Walter assumed the title of 2nd Lord Rothschild of Tring in 1915. Three years later, after the end of World War I, the family donated the house's lily pond and immediate grounds to the townspeople of Tring and it became the Memorial Gardens. Once it became evident that Walter would not marry, Lady Rothschild sold her dower house, Champneys near Wigginton (a little over 1 mile/1.7 km east of Tring Park Mansion), in 1923. Walter lived with his mother for the rest of her life and after living at Tring for more than sixty years, Lady Rothschild died peacefully on 8 January 1935 aged 91. Under the terms of his father's will, Walter was now obliged to move out of Tring Park and the house and estate now passed to his brother Charles's branch of the family.

Just two years later the 2nd Baron Rothschild of Tring died in his sleep on 27 August 1937 and the following year Victor, Charles's son – now the 3rd Lord – offered the museum and its collections to the British Museum. Walter's private museum now became part of the Natural History Museum at South Kensington.

The final dissolution of the Tring Park estate came in October 1938 when the estate was broken up and sold piecemeal. It consisted of eleven farms, numerous smallholdings, allotments, cottages and shops in Tring, Aston Clinton, Bucklands, Drayton Beauchamp, Cholesbury, Wigginton, Marsworth and Long Marston as well as the stud farm in Akeman Street.

During World War II the house was used by the N M Rothschild & Sons bank, as a repository for the safe-keeping of documents and valuables outside London.
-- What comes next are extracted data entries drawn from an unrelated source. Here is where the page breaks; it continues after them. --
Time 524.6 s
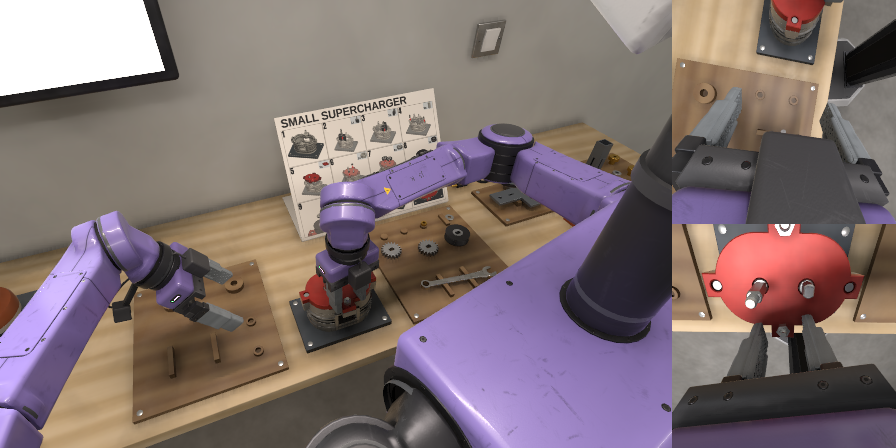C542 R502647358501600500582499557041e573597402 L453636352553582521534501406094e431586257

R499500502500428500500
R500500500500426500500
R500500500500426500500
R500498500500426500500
The Tring Home Guard also used the park grounds for exercises and training.

After the end of the war, the bank had no further use for the house and the new Lord Rothschild had no desire to reinstate the estate. The mansion was leased by the Prudential Assurance Company and in 1945 was leased and subsequently purchased by the Cone-Ripman School which, in turn, became the Arts Educational School, Tring Park, which became the Tring Park School for the Performing Arts.

In 1975 the A41 Tring Bypass was opened, splitting the former parklands in two.